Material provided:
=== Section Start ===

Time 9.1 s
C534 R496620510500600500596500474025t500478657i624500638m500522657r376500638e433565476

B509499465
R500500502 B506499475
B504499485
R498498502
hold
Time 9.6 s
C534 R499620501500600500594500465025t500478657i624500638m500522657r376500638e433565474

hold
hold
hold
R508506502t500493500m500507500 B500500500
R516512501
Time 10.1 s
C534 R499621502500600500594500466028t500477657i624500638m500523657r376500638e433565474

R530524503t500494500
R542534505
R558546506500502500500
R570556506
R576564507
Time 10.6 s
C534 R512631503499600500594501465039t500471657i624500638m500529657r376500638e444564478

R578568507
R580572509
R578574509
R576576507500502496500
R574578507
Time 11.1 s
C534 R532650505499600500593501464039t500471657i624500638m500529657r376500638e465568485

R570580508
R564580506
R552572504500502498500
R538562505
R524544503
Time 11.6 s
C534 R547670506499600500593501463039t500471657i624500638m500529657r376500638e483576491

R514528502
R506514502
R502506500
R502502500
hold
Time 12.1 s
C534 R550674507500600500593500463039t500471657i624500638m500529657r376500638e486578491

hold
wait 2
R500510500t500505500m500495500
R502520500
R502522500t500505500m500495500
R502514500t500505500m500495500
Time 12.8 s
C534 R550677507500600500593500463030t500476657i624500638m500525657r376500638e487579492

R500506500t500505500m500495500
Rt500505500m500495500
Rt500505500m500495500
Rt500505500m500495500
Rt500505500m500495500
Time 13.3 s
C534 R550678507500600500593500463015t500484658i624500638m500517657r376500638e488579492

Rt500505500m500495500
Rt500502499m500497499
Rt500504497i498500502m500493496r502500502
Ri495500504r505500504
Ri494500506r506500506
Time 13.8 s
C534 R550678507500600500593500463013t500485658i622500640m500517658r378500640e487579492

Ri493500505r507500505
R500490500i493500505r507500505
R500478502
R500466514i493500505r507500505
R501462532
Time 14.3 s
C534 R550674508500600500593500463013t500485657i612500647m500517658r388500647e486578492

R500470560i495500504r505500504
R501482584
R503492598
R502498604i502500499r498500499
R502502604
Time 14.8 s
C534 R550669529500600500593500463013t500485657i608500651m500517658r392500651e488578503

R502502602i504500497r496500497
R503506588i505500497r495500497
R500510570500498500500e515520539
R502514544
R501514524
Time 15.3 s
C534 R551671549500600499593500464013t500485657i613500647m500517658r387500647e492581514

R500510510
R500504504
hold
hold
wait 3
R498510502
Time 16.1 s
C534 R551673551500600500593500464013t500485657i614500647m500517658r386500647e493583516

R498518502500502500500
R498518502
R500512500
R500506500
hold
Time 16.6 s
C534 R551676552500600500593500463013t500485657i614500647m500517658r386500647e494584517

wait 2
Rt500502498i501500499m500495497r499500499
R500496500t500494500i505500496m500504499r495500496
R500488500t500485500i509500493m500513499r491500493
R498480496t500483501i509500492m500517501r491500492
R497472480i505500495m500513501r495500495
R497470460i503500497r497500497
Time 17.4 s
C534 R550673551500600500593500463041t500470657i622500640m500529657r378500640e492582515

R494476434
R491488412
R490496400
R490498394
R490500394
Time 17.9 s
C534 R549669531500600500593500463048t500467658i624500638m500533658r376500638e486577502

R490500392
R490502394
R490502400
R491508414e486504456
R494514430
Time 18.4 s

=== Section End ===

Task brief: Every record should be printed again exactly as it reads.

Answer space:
Time 9.1 s
C534 R496620510500600500596500474025t500478657i624500638m500522657r376500638e433565476

B509499465
R500500502 B506499475
B504499485
R498498502
hold
Time 9.6 s
C534 R499620501500600500594500465025t500478657i624500638m500522657r376500638e433565474

hold
hold
hold
R508506502t500493500m500507500 B500500500
R516512501
Time 10.1 s
C534 R499621502500600500594500466028t500477657i624500638m500523657r376500638e433565474

R530524503t500494500
R542534505
R558546506500502500500
R570556506
R576564507
Time 10.6 s
C534 R512631503499600500594501465039t500471657i624500638m500529657r376500638e444564478

R578568507
R580572509
R578574509
R576576507500502496500
R574578507
Time 11.1 s
C534 R532650505499600500593501464039t500471657i624500638m500529657r376500638e465568485

R570580508
R564580506
R552572504500502498500
R538562505
R524544503
Time 11.6 s
C534 R547670506499600500593501463039t500471657i624500638m500529657r376500638e483576491

R514528502
R506514502
R502506500
R502502500
hold
Time 12.1 s
C534 R550674507500600500593500463039t500471657i624500638m500529657r376500638e486578491

hold
wait 2
R500510500t500505500m500495500
R502520500
R502522500t500505500m500495500
R502514500t500505500m500495500
Time 12.8 s
C534 R550677507500600500593500463030t500476657i624500638m500525657r376500638e487579492

R500506500t500505500m500495500
Rt500505500m500495500
Rt500505500m500495500
Rt500505500m500495500
Rt500505500m500495500
Time 13.3 s
C534 R550678507500600500593500463015t500484658i624500638m500517657r376500638e488579492

Rt500505500m500495500
Rt500502499m500497499
Rt500504497i498500502m500493496r502500502
Ri495500504r505500504
Ri494500506r506500506
Time 13.8 s
C534 R550678507500600500593500463013t500485658i622500640m500517658r378500640e487579492

Ri493500505r507500505
R500490500i493500505r507500505
R500478502
R500466514i493500505r507500505
R501462532
Time 14.3 s
C534 R550674508500600500593500463013t500485657i612500647m500517658r388500647e486578492

R500470560i495500504r505500504
R501482584
R503492598
R502498604i502500499r498500499
R502502604
Time 14.8 s
C534 R550669529500600500593500463013t500485657i608500651m500517658r392500651e488578503

R502502602i504500497r496500497
R503506588i505500497r495500497
R500510570500498500500e515520539
R502514544
R501514524
Time 15.3 s
C534 R551671549500600499593500464013t500485657i613500647m500517658r387500647e492581514

R500510510
R500504504
hold
hold
wait 3
R498510502
Time 16.1 s
C534 R551673551500600500593500464013t500485657i614500647m500517658r386500647e493583516

R498518502500502500500
R498518502
R500512500
R500506500
hold
Time 16.6 s
C534 R551676552500600500593500463013t500485657i614500647m500517658r386500647e494584517

wait 2
Rt500502498i501500499m500495497r499500499
R500496500t500494500i505500496m500504499r495500496
R500488500t500485500i509500493m500513499r491500493
R498480496t500483501i509500492m500517501r491500492
R497472480i505500495m500513501r495500495
R497470460i503500497r497500497
Time 17.4 s
C534 R550673551500600500593500463041t500470657i622500640m500529657r378500640e492582515

R494476434
R491488412
R490496400
R490498394
R490500394
Time 17.9 s
C534 R549669531500600500593500463048t500467658i624500638m500533658r376500638e486577502

R490500392
R490502394
R490502400
R491508414e486504456
R494514430
Time 18.4 s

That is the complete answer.